J’ai suivi avec beaucoup d’attention naturellement tous ces événements ; j’ai participé de très près à la vie gouvernementale. J’avais été accueillir le Premier ministre, M. Pompidou, quand il était rentré d’Afghanistan. Nous n’étions pas très nombreux : il y avait M. Joxe qui assurait l’intérim du Premier ministre, il y avait Olivier Guichard et moi. Cela ne veut pas dire que les autres ministres ne se sentaient pas concernés mais ils étaient peut-être plus occupés dans leurs ministères que je pouvais l’être alors que j’avais un ministère où les responsabilités n’étaient pas du tout du domaine de l’actualité.
J’étais persuadé que la situation serait reprise en main. Je dois dire que j’ai beaucoup admiré à cette occasion – ça n’a fait que confirmer les sentiments que j’avais déjà à son égard – le rôle de M. Pompidou. Je ne sais pas pourquoi depuis certains ont essayé de voir une opposition entre M. Pompidou et le Général. Il peut se faire que sur certaines décisions, le Général ait eu une perception différente de celle de son Premier ministre. C’est une question de tempérament et d’hommes. Mais tout de même, la finalité et le but étaient les mêmes et uniques chez l’un comme chez l’autre, c’était le rétablissement de l’autorité et de la légalité républicaine, c’est sûr.
La partie définitive, c’est l’intervention du Général. Il avait d’abord dénoncé la « chienlit », on s’en rappelle, à la télévision.
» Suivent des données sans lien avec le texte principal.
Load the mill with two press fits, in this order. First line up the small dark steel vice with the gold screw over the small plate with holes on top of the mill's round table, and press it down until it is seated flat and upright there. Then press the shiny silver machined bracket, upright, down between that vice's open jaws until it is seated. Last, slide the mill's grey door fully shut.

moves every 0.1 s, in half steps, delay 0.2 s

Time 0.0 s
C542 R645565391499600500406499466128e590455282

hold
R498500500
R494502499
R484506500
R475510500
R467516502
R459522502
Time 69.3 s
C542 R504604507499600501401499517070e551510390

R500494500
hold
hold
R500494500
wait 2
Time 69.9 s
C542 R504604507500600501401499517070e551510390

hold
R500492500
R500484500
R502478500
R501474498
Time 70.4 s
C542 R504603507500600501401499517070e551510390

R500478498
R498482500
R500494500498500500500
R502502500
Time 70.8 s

Son départ à Baden puis à Colombey avait créé un effet de surprise sur lequel beaucoup s’interrogeaient. Et puis son retour et son intervention et, tout de suite, nous étions tous aux Champs-Elysées. J’y étais avec mes fils. Ce sont des moments inoubliables que nous avons vécu là. Cette marée humaine qui répondait à l’appel du général de Gaulle et qui finalement a tout basculé sur son passage. C’était le peuple qui était là. Je pense que c’est l’essentiel de l’enseignement du général de Gaulle. Le Général n’était pas homme à penser qu’on avait le pouvoir parce qu’on l’avait reçu d’une élection et qu’on l’exerçait jusqu’au bout de son mandat quoi qu’il se passe. Non. On ne pouvait l’exercer légitimement qu’avec la confiance populaire. Elle lui fut exprimée, et avec quelle vigueur, en cette circonstance. Ce sont des heures qui, à bien des égards, ont été pénibles mais fort instructives et, en définitive, qui ont montré que le peuple français avait beaucoup de bon sens.
Vous pensez que l’appel de De Gaulle a été aussi important que le rôle de Pompidou ?
C’est différent. Je crois que l’élément qui a déclenché le ressaisissement c’est l’appel du général de Gaulle mais il n’aurait pas été possible sans l’action préalable de M. Pompidou qui avait quand même renoué les liens, repris le dialogue, qui avait faire rouvrir la Sorbonne. C’était deux rôles tout à fait complémentaires mais l’intervention du général de Gaulle, nécessairement, a été l’événement qui a déclenché le processus, la mobilisation du peuple.
Avez-vous eu l’occasion de parler avec le général de Gaulle, avec M. Pompidou pendant cette période ?
Quand j’étais à Orly, M. Joxe expliquait à M. Pompidou ce qui s’était passé et M. Pompidou nous a interrogés. Mais je ne me rappelle pas de conversations particulières.
Il ne faut pas opposer le général de Gaulle et M. Pompidou ; c’est trop facile. En réalité, l’exécutif est entre les mains du Premier ministre, le chef du gouvernement. L’exécutif procède du Président de la République et non pas du Parlement. Chacun a très bien joué dans son propre registre.